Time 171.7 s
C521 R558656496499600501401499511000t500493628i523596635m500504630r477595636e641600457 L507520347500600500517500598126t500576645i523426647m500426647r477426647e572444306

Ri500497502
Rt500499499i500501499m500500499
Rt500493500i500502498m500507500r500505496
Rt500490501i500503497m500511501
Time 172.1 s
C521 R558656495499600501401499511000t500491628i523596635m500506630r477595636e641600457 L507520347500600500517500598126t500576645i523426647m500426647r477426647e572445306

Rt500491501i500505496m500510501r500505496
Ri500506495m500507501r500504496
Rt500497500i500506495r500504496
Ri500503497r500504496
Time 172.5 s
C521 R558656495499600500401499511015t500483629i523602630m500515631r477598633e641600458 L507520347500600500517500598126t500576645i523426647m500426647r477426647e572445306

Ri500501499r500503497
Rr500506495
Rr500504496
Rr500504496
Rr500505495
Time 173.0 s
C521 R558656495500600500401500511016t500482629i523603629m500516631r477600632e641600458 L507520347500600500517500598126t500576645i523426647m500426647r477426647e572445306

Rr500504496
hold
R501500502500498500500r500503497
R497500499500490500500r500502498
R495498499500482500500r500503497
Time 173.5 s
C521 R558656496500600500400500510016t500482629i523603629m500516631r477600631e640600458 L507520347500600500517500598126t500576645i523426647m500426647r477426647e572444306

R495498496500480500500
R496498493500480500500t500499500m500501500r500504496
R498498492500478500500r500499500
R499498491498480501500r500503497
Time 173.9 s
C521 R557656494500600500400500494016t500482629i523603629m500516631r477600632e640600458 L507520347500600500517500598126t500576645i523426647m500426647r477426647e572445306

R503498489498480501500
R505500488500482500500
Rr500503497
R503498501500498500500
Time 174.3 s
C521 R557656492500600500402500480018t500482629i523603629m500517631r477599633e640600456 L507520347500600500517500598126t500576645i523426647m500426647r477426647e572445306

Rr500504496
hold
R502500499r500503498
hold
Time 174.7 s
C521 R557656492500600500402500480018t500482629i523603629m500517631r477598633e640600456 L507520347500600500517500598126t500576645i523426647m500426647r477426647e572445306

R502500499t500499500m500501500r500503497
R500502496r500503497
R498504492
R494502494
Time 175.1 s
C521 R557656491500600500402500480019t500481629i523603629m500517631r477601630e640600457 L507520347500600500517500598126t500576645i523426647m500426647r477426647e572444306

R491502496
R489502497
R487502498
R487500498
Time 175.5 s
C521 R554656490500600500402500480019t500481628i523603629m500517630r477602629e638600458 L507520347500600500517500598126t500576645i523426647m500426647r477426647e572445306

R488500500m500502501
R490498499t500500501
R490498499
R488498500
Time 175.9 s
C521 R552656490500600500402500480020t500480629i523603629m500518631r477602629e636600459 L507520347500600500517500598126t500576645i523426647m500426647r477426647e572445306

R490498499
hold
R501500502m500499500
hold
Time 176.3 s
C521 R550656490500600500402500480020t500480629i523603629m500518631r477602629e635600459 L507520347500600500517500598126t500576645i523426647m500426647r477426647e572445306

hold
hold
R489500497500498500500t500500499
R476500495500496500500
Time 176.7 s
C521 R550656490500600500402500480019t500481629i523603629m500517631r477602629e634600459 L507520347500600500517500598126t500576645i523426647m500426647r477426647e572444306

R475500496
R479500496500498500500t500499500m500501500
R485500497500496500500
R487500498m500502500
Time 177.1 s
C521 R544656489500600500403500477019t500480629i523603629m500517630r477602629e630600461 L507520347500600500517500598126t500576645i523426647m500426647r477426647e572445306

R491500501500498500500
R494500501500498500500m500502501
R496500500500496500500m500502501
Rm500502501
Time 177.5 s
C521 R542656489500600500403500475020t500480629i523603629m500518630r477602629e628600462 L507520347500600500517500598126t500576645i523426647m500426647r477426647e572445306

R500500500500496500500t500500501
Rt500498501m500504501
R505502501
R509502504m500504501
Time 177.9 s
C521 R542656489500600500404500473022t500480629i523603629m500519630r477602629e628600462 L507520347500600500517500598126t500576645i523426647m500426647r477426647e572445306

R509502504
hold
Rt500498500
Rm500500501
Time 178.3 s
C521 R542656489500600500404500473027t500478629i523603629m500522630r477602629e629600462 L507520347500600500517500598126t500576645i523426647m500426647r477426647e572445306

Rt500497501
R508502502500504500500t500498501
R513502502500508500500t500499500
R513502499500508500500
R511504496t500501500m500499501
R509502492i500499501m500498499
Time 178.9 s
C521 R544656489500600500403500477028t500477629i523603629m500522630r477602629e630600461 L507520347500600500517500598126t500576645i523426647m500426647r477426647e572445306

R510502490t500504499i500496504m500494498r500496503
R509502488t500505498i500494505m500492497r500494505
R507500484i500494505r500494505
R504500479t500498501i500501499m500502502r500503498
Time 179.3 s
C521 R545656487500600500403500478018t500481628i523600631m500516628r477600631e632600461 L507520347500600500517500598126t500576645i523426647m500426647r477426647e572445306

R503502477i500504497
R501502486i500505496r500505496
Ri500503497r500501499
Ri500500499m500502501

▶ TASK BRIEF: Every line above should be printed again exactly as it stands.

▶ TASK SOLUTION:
Time 171.7 s
C521 R558656496499600501401499511000t500493628i523596635m500504630r477595636e641600457 L507520347500600500517500598126t500576645i523426647m500426647r477426647e572444306

Ri500497502
Rt500499499i500501499m500500499
Rt500493500i500502498m500507500r500505496
Rt500490501i500503497m500511501
Time 172.1 s
C521 R558656495499600501401499511000t500491628i523596635m500506630r477595636e641600457 L507520347500600500517500598126t500576645i523426647m500426647r477426647e572445306

Rt500491501i500505496m500510501r500505496
Ri500506495m500507501r500504496
Rt500497500i500506495r500504496
Ri500503497r500504496
Time 172.5 s
C521 R558656495499600500401499511015t500483629i523602630m500515631r477598633e641600458 L507520347500600500517500598126t500576645i523426647m500426647r477426647e572445306

Ri500501499r500503497
Rr500506495
Rr500504496
Rr500504496
Rr500505495
Time 173.0 s
C521 R558656495500600500401500511016t500482629i523603629m500516631r477600632e641600458 L507520347500600500517500598126t500576645i523426647m500426647r477426647e572445306

Rr500504496
hold
R501500502500498500500r500503497
R497500499500490500500r500502498
R495498499500482500500r500503497
Time 173.5 s
C521 R558656496500600500400500510016t500482629i523603629m500516631r477600631e640600458 L507520347500600500517500598126t500576645i523426647m500426647r477426647e572444306

R495498496500480500500
R496498493500480500500t500499500m500501500r500504496
R498498492500478500500r500499500
R499498491498480501500r500503497
Time 173.9 s
C521 R557656494500600500400500494016t500482629i523603629m500516631r477600632e640600458 L507520347500600500517500598126t500576645i523426647m500426647r477426647e572445306

R503498489498480501500
R505500488500482500500
Rr500503497
R503498501500498500500
Time 174.3 s
C521 R557656492500600500402500480018t500482629i523603629m500517631r477599633e640600456 L507520347500600500517500598126t500576645i523426647m500426647r477426647e572445306

Rr500504496
hold
R502500499r500503498
hold
Time 174.7 s
C521 R557656492500600500402500480018t500482629i523603629m500517631r477598633e640600456 L507520347500600500517500598126t500576645i523426647m500426647r477426647e572445306

R502500499t500499500m500501500r500503497
R500502496r500503497
R498504492
R494502494
Time 175.1 s
C521 R557656491500600500402500480019t500481629i523603629m500517631r477601630e640600457 L507520347500600500517500598126t500576645i523426647m500426647r477426647e572444306

R491502496
R489502497
R487502498
R487500498
Time 175.5 s
C521 R554656490500600500402500480019t500481628i523603629m500517630r477602629e638600458 L507520347500600500517500598126t500576645i523426647m500426647r477426647e572445306

R488500500m500502501
R490498499t500500501
R490498499
R488498500
Time 175.9 s
C521 R552656490500600500402500480020t500480629i523603629m500518631r477602629e636600459 L507520347500600500517500598126t500576645i523426647m500426647r477426647e572445306

R490498499
hold
R501500502m500499500
hold
Time 176.3 s
C521 R550656490500600500402500480020t500480629i523603629m500518631r477602629e635600459 L507520347500600500517500598126t500576645i523426647m500426647r477426647e572445306

hold
hold
R489500497500498500500t500500499
R476500495500496500500
Time 176.7 s
C521 R550656490500600500402500480019t500481629i523603629m500517631r477602629e634600459 L507520347500600500517500598126t500576645i523426647m500426647r477426647e572444306

R475500496
R479500496500498500500t500499500m500501500
R485500497500496500500
R487500498m500502500
Time 177.1 s
C521 R544656489500600500403500477019t500480629i523603629m500517630r477602629e630600461 L507520347500600500517500598126t500576645i523426647m500426647r477426647e572445306

R491500501500498500500
R494500501500498500500m500502501
R496500500500496500500m500502501
Rm500502501
Time 177.5 s
C521 R542656489500600500403500475020t500480629i523603629m500518630r477602629e628600462 L507520347500600500517500598126t500576645i523426647m500426647r477426647e572445306

R500500500500496500500t500500501
Rt500498501m500504501
R505502501
R509502504m500504501
Time 177.9 s
C521 R542656489500600500404500473022t500480629i523603629m500519630r477602629e628600462 L507520347500600500517500598126t500576645i523426647m500426647r477426647e572445306

R509502504
hold
Rt500498500
Rm500500501
Time 178.3 s
C521 R542656489500600500404500473027t500478629i523603629m500522630r477602629e629600462 L507520347500600500517500598126t500576645i523426647m500426647r477426647e572445306

Rt500497501
R508502502500504500500t500498501
R513502502500508500500t500499500
R513502499500508500500
R511504496t500501500m500499501
R509502492i500499501m500498499
Time 178.9 s
C521 R544656489500600500403500477028t500477629i523603629m500522630r477602629e630600461 L507520347500600500517500598126t500576645i523426647m500426647r477426647e572445306

R510502490t500504499i500496504m500494498r500496503
R509502488t500505498i500494505m500492497r500494505
R507500484i500494505r500494505
R504500479t500498501i500501499m500502502r500503498
Time 179.3 s
C521 R545656487500600500403500478018t500481628i523600631m500516628r477600631e632600461 L507520347500600500517500598126t500576645i523426647m500426647r477426647e572445306

R503502477i500504497
R501502486i500505496r500505496
Ri500503497r500501499
Ri500500499m500502501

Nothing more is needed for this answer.